Hitoshi Araki scite author profile

Ultraviolet (UV) solar radiation is a leading cause of skin disease. Quantitative, continuous knowledge of exposure levels can enhance awareness and lead to improved health outcomes. Devices that offer this type of measurement capability in formats that can seamlessly integrate with the skin are therefore of interest. This paper introduces materials, device designs, and data acquisition methods for a skin‐like, or “epidermal,” system that combines colorimetric and electronic function for precise dosimetry in the UV‐A and UV‐B regions of the spectrum, and for determination of instantaneous UV exposure levels and skin temperature. The colorimetric chemistry uses (4‐phenoxyphenyl)diphenylsulfonium triflate (PPDPS‐TF) with crystal violet lactone (CVL) and Congo red for UV‐A and UV‐B operation, respectively, when integrated with suitable optical filters.
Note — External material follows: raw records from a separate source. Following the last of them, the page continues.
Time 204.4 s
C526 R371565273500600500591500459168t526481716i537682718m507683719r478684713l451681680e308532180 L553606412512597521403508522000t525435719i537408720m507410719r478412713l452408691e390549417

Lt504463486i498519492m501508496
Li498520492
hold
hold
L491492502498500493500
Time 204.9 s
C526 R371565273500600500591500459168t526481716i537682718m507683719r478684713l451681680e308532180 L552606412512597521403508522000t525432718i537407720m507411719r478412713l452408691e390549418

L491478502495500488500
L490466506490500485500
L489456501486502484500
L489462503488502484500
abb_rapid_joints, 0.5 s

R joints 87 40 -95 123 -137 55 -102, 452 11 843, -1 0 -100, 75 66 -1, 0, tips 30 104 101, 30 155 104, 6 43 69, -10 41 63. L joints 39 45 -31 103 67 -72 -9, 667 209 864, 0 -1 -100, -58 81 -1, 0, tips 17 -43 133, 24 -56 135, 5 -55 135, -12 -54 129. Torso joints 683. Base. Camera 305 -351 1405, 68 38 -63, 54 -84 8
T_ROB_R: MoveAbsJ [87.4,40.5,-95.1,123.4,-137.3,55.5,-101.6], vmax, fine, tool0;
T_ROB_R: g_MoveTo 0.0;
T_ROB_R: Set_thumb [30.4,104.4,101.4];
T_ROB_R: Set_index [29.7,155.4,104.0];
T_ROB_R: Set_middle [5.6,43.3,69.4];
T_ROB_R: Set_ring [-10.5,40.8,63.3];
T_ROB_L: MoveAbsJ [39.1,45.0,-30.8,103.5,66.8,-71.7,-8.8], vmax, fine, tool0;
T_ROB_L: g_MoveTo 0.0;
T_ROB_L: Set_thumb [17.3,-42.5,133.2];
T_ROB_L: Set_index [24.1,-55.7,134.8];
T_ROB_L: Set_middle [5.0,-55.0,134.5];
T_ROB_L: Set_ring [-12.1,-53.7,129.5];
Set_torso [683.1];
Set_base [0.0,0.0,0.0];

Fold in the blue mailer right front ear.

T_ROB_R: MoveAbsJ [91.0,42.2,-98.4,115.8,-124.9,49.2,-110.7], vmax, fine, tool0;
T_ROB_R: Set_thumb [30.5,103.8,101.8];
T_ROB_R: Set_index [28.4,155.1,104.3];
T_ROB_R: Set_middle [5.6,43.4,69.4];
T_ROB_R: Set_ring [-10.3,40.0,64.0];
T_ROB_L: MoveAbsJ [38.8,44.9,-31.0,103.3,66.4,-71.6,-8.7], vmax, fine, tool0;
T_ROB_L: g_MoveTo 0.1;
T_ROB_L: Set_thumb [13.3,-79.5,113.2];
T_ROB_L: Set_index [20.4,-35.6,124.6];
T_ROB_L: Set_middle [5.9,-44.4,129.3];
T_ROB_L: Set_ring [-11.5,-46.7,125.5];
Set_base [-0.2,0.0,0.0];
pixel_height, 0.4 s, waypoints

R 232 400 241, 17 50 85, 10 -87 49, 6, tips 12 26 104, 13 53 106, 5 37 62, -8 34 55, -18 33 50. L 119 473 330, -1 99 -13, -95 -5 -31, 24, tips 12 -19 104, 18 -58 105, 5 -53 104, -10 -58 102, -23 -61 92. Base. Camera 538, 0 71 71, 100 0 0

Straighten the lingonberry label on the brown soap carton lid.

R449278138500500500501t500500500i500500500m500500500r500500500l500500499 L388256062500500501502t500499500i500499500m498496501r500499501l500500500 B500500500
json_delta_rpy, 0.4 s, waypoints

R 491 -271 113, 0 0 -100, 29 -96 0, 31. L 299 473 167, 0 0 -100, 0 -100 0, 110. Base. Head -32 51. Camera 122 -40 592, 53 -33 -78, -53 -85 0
Coatings of poly(ethylene‐vinylacetate) (PEVA) protect the functional materials from sunscreen and other contamination. Quantitative information follows from automated L*a*b* color space analysis of digital images of the devices to provide accurate measurements when calibrated against standard nonwearable sensors. Techniques of screen printing and lamination allow aesthetic designs and integration with epidermal near field communication platforms, respectively. The result is a set of attractive technologies for managing UV exposure at a personal level and on targeted regions of the body.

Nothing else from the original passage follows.